2 is a front view of the device of FIG. 1. FIG.

FIG. 3 is a vertical cross-sectional view showing a flexed state of a cup-shaped flexible external gear in the apparatus of FIG.

FIG. 4 is a vertical cross-sectional view showing a cup-shaped flexible external gear having a continuous dislocation tooth profile according to the present invention.

5 is a partially enlarged sectional view showing a tooth profile of the cup-shaped flexible external gear of FIG. 4 in an enlarged manner.
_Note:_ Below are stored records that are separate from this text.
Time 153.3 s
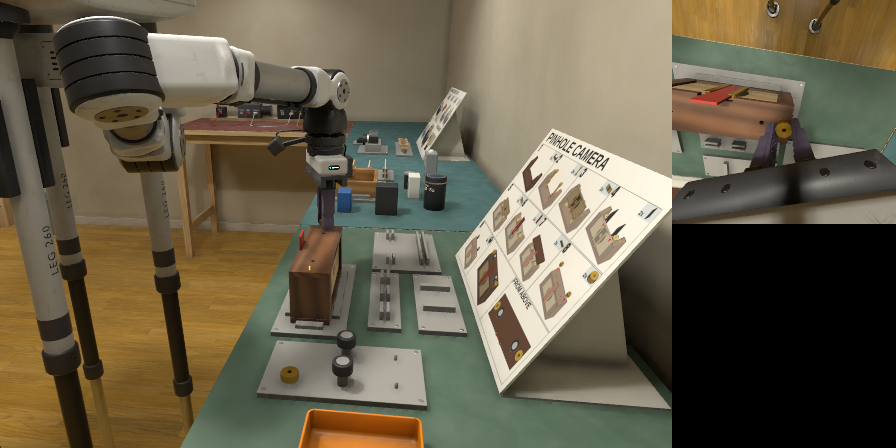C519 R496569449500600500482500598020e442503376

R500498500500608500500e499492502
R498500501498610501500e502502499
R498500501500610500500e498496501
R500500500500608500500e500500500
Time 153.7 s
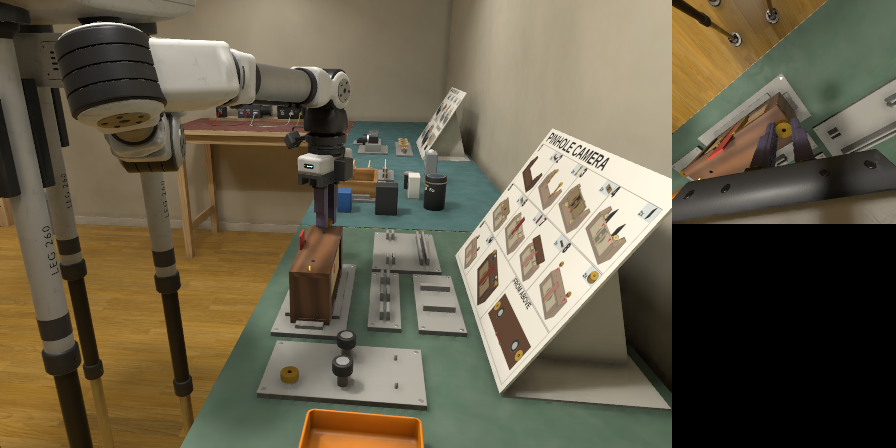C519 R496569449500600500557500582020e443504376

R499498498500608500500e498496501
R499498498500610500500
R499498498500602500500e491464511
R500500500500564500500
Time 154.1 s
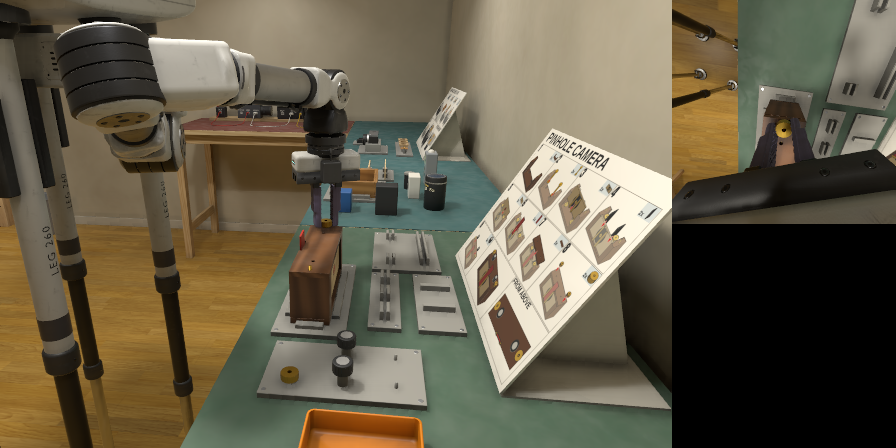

FIG. 6 is an explanatory diagram for analyzing details of a tooth profile according to the present invention.

[Explanation of symbols]

 DESCRIPTION OF SYMBOLS 1 ... Cup type harmonic reducer 1a ... Device axis 2 ... Rigid internal gear 3 ... Cup-shaped flexible external gear 31 ... External teeth 32 ... Open end 33 ... Boss 4 ... Wave generator 4a ... Elliptical long axis

Claims (2)

[Claims] 1. A rigid internal gear, a cup-shaped flexible external gear arranged inside the rigid internal gear, and the external gear is bent in the radial direction to partially engage with the rigid internal gear. In a flexible meshing gear device having a wave generator that causes relative rotation between the rigid internal gear and the flexible external gear by moving the meshing position in the circumferential direction, the rigid internal gear and the flexible internal gear are provided. The tooth profile of the flexible external gear is an involute tooth profile having the same reference pressure angle, the tooth profile of the rigid internal gear is a transition tooth profile having a transition coefficient x _c , and the tooth profile of the flexible external gear is its axis. flexible meshing type gear device, characterized in that along the heart is a dislocation tooth profile was continuously rearrangement according addendum modification coefficient x _f determined according to the addendum modification coefficient x _c by the following formula 3. However, x _f: addendum modification coefficient x c of the flexible external _gear: shift coefficient of the rigid internal gear z _c: number of teeth k of the rigid internal gear: coefficient showing the deflection of any cross section perpendicular to the shaft of the flexible external gear n : 1/2 the number of teeth difference between the rigid internal gear and the flexible external gear R: Reduction ratio of the flexible meshing gear device α _o : Reference pressure angle χ: Auxiliary angle φ representing the tooth gap when there is no dislocation Auxiliary angle regarding the position of the contact point of the tooth profile j: 1/2 of the root rim thickness of the flexible external gear and the sum of the tooth roots 2. The flexible mesh type gear device according to claim 1, wherein the tooth profile of the rigid internal gear is a dislocation tooth profile with a constant dislocation.